We all have heard about, the Seven Wonders of the World. There are other places that seem almost alien as if they could only exist on a planet that evolved separately from our own. These are places that scientists have had to struggle just to understand how they ever could have been formed.

Shanay-Timpishka

The Shanay-Timpishka, also known as La Bomba, is a tributary of the Amazon River, called the “only boiling river in the world”. The river is 6.4 km long. It is known for the very high temperature of its waters—from 45°C to nearly 100°C. The name means ‘boiled by the heat of the sun’, though the source of the heat is actually geothermal.

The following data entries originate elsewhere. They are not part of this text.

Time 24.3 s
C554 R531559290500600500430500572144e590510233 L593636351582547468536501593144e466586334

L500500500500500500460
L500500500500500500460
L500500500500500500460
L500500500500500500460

The river gets as hot as 91C (196F)—and scientists aren’t completely sure why. Normally, water that gets this hot is fed by a volcano, but this one is 700km removed from the nearest one.

Movile Cave
The air in the cave is very different from the outer atmosphere. The level of oxygen is only a third to half of the concentration found in open air and about one hundred times more carbon dioxide. It also contains 1–2% methane (CH4) and both the air and waters of the cave contain high concentrations of hydrogen sulfide (H2S) and ammonia (NH3).

Forty-eight species, among them leeches, spiders and a water scorpion are known from the cave, of which 33 are endemic. While animals have lived in the cave for 5.5 million years, not all of them arrived simultaneously. The most recent animal recorded is the cave’s only snail, which has inhabited the cave for slightly more than 2 million years.

The Petrifying Well

If an object is placed into such a well and left there for a period of weeks or months the object acquires a stony exterior. At one time this property was believed to be a result of magic or witchcraft, but it is an entirely natural phenomenon and due to a process of evaporation and deposition in waters with unusually high mineral content.

Lake Karachay

Lake Karachay was a small lake in the southern Ural mountains in central Russia. In early 1951, the Soviet Union used Karachay as a dumping site for radioactive waste from Mayak, the nearby nuclear waste storage and reprocessing facility, located near the town of Ozyorsk. Today the lake is completely infilled, acting as “a near-surface permanent and dry nuclear waste storage facility.